Using that logic I will start re-writing those as ordered lists to make things more compact. After the final step, you have [1, 0, 0, 0...]. Just before that, you have [0, 1, 1, 0, 0...]. Just before that, you have either [0, 0, 2, 1, 0, ...] or [0, 1, 0, 1, 1, 0, ...]. It should be clear that, to get an ant to coordinate N, you must use two ants at coordinates N+1 and N+2 in the preceding move.

The problem could be rephrased as: could you do a bunch of moves (backwards like this) to reach a state [0, 0, 0, ... 0, Z, Z+1, Z+2, ...] that starts with Z zeros? The number of available ants starting at index number Z is equal to Z because you can think of this as a puzzle where, if the final square that an ant occupies after running through a solution is e.g. black if we color the grid like a chessboard, then only the ants on black squares within a 90 degree cone of the final square could contribute to the solution, and the number of such black squares increases by 1 for every row out you go.

Suppose you start at [1, 0, 0, 0, ...] and try to clear out as many rows with zeros as possible. You could go [0, 1, 1, 0, 0, ...], followed by [0, 0, 2, 1, 0, 0, ...]. Then to get those two ants at the third index you would have come from [0, 0, 0, 3, 2, 0, 0, ...]. Then it would be [0, 0, 0, 0, 5, 3, 0, ...]. So far so good, if you had the army of ants starting at row #5 then you do have five ants in that row followed by 3 ants in row 6.

But if you push things out another step, you get [0, 0, 0, 0, 0, 8, 5, 0, ...]. Now you need to take 8 ants from row #6 but you only have six ants that start out there. It could still be solvable if you have one of those ants starting at row #6 be used, either getting jumped or doing some jumping, and then have it replaced by an ant from farther down. If you had two such ants, you could get there from [0, 0, 0, 0, 0, 6, 7, 2, 0, ...].

Now to try to clear out the sixth row. You would need [0, 0, 0, 0, 0, 0, 13, 8, 0, ...]. Again, to get 13 ants to row #7 you would need to "borrow" some ants from further down: [0, 0, 0, 0, 0, 0, 7, 14, 6, 0, ...]. But now we need too many ants from row #8, so time to borrow some more: [0, 0, 0, 0, 0, 0, 7, 8, 12, 6, 0, ...]. Now row #9 is in trouble. [0, 0, 0, 0, 0, 0, 7, 8, 9, 9, 3]. That works. Phew.
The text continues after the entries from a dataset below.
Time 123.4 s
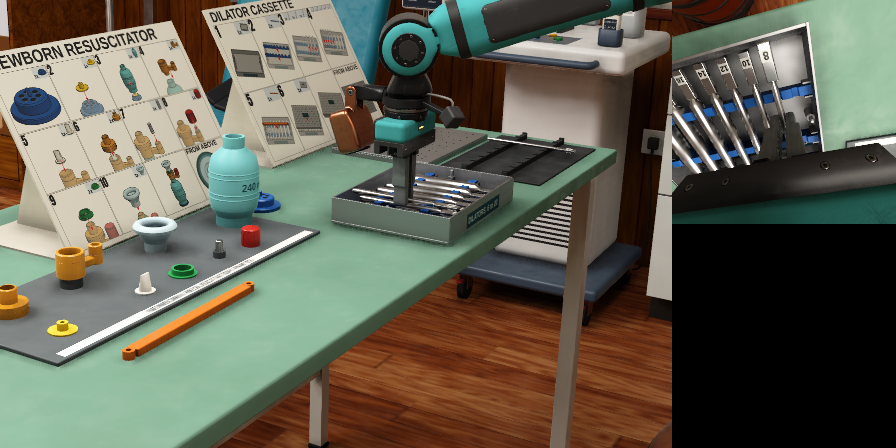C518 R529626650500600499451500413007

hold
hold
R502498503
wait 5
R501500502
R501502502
Dare we try to clear out the seventh row?

We get [0, 0, 0, 0, 0, 0, 0, 15, 16, 9, 3, 0, ...].

Then [0, 0, 0, 0, 0, 0, 0, 8, 23, 16, 3, 0, ...]

Then [0, 0, 0, 0, 0, 0, 0, 8, 9, 30, 17, 0, ...]

Then [0, 0, 0, 0, 0, 0, 0, 8, 9, 10, 37, 20, 0, ...]

Then [0, 0, 0, 0, 0, 0, 0, 8, 9, 10, 11, 46, 26, 0, ...]

Then [0, 0, 0, 0, 0, 0, 0, 8, 9, 10, 11, 12, 60, 34, 0, ...]

That number looks like it's just going to keep growing as you try to push it back and there won't be a way to clear out the seventh row.

After the final step of a solution, you would have an ant at y-coordinate 1.

Just before the final step of a solution, you need an ant at y-coordinate 2 who will be jumped by an ant at y-coordinate 3.

Just before that, you either need (if an ant will make a jump to reach y-coordinate 2 for the next step) two ants at y-coordinate 3 and one ant at y-coordinate 4 who will jump to y-coordinate 2, or (if an ant will make a jump to reach y-coordinate 3 for the next step) one ant already at y-coordinate 2 and one ant at y-coordinate 4 and one at y-coordinate 5.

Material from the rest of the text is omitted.